Dieses Verhalten ist geeignet, es Vertragspartnern der Beklagten schwerer zu machen, vertragliche Ansprüche gegen diese geltend zu machen, weil ohne die in § 5 Abs 1 Z 1, 4, 5 und 6 ECG genannten Angaben die rasche und mühelose Kontaktaufnahme zur Beklagten und/oder deren Aufsichtsbehörde oder Kammer zwecks Beschwerden verhindert und so eine in Aussicht genommene Rechtsverfolgung erschwert wird. Damit wird die Beklagte im Wettbewerb gegenüber rechtstreuen Mitbewerbern begünstigt und der Tatbestand nach § 1 Abs 1 Z 1 UWG verwirklicht. Zugleich ist auch der Irreführungstatbestand erfüllt, weil auch das Ausüben vertraglicher Rechte eine „geschäftliche Entscheidung“ (§ 1 Abs 4 Z 7 UWG) ist, die durch die unterbliebenen Angaben beeinflusst wird; die Relevanz ist daher zu bejahen. Für das Fehlen der Angaben betreffend die Aufsichtsbehörde und die anwendbaren gewerbe- oder berufsrechtlichen Vorschriften gilt dies gleichermaßen.

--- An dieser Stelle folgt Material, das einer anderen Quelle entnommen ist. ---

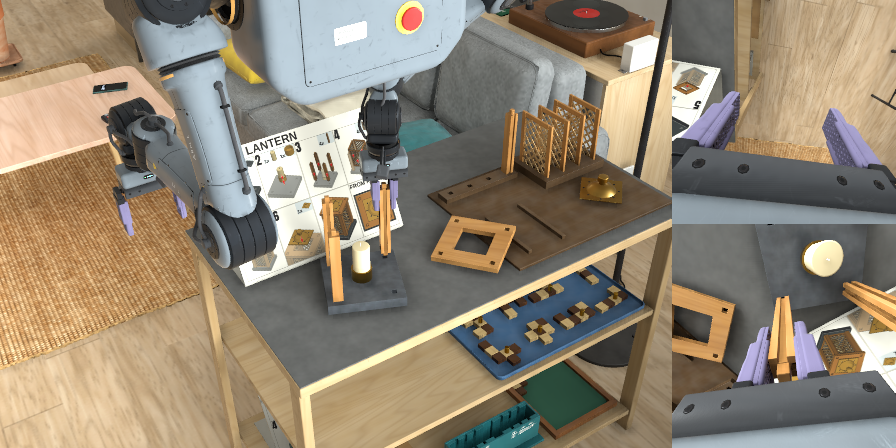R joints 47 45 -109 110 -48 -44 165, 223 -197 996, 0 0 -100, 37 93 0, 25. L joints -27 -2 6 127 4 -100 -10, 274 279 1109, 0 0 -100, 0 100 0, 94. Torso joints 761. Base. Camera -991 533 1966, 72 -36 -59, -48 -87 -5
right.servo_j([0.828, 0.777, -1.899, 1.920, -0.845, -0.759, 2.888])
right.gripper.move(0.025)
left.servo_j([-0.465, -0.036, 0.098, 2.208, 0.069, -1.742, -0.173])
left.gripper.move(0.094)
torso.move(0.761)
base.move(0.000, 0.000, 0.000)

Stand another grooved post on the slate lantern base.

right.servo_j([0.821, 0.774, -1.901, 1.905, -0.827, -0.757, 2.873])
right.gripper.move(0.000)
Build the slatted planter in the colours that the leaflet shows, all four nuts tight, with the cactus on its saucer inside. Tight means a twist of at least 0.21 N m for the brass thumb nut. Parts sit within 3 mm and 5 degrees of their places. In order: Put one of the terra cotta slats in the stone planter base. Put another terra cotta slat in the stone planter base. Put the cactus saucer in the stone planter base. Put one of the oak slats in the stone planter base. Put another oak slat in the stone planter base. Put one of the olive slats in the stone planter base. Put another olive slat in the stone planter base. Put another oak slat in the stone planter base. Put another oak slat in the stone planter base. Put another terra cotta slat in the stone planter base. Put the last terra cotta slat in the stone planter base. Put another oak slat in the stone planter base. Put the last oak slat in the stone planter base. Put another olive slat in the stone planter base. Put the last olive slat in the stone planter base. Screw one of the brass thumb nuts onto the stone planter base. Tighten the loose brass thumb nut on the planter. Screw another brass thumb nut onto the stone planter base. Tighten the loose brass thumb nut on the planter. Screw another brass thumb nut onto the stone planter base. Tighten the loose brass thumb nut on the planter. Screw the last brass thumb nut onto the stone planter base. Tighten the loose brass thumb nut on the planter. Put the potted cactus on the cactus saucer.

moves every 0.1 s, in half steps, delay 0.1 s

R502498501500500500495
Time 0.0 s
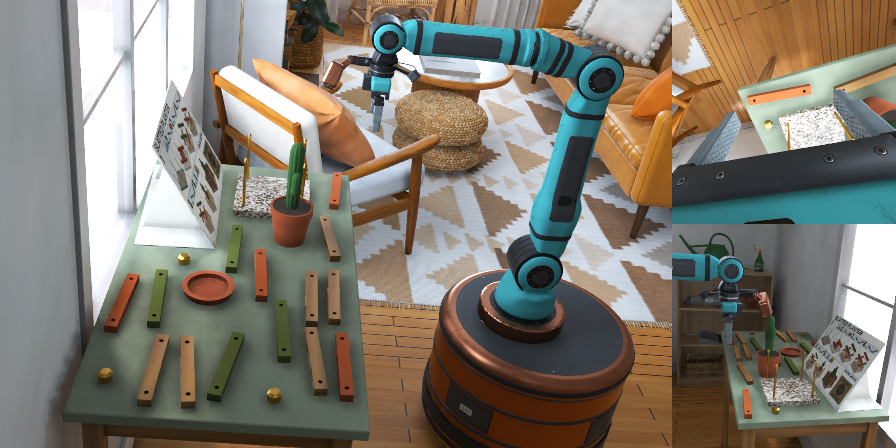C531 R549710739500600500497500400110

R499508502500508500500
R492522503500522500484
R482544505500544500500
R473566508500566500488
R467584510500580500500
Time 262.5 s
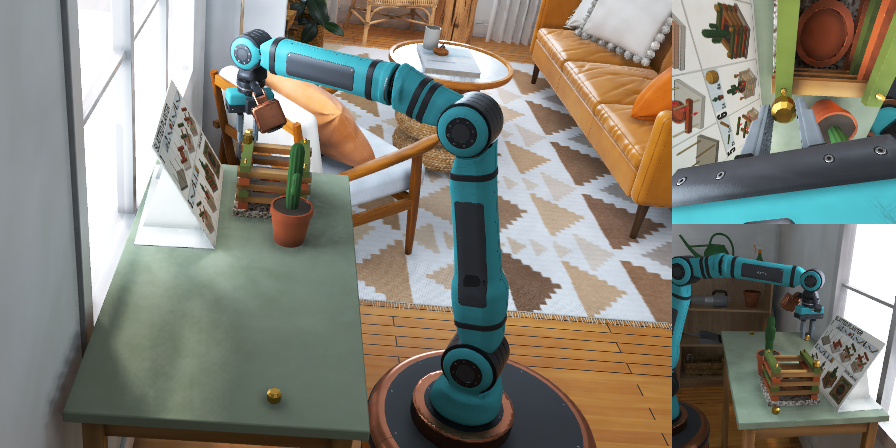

Der behauptete Verstoß der Beklagten gegen § 11 ECG (Möglichkeit zur Speicherung und Wiedergabe von Vertragsbestimmungen und Allgemeinen Geschäftsbedingungen) liegt hingegen nicht vor, da die Website nur der Werbung dient, ohne dass Verträge auf elektronischem Weg abgeschlossen werden können. Für die Anwendung der §§ 9 ff ECG und damit auch des § 11 ECG ist daher kein Raum. Letzteres ist hier der Fall, weil nach den Feststellungen keine Buchungsmöglichkeit im Internet besteht. Damit erweist sich das Unterlassungsbegehren nur hinsichtlich § 5 ECG als berechtigt.

Ein Verstoß gegen das Datenschutzgesetz wegen der fehlenden Meldung an die Datenschutzkommission wurde zwar bejaht, das betreffende Unterlassungsbegehren aber dennoch abgewiesen. Eine Gesetzesverletzung liege zwar vor, aber es sei nicht ersichtlich, dass diese geeignet wäre, der Beklagten einen sachlich nicht gerechtfertigten Vorsprung vor gesetzestreuen Mitbewerbern zu verschaffen.

Betreffend der Aussage über das Vorliegen eines „vollkonzessionierten Reisebüros“ schloss sich der OGH dem Rekursgericht an. Die Beklagte täusche mit der beanstandeten Bezeichnung deshalb nicht über den Umfang ihrer Befugnis, da sie nur wahrheitsgemäß auf eine von ihr erworbene Befähigung (Konzession für das Reisebürogewerbe als Voraussetzung ihrer Gewerbeausübung nach der Rechtslage vor der GewRNov 2002) hinweist. Dass die Befähigung der Beklagten über jene anderer Reisebüros hinausgehe, wird damit – entgegen der im Rechtsmittel vertretenen Auffassung – nicht zum Ausdruck gebracht. Die verwendete Bezeichnung ist nicht geeignet, unrichtige Vorstellungen beim Verbraucher über den Umfang der Befähigung der Beklagten zur Ausübung ihres Gewerbes zu erwecken. Auch dieser Punkt des Sicherungsbegehrens wurde abgewiesen.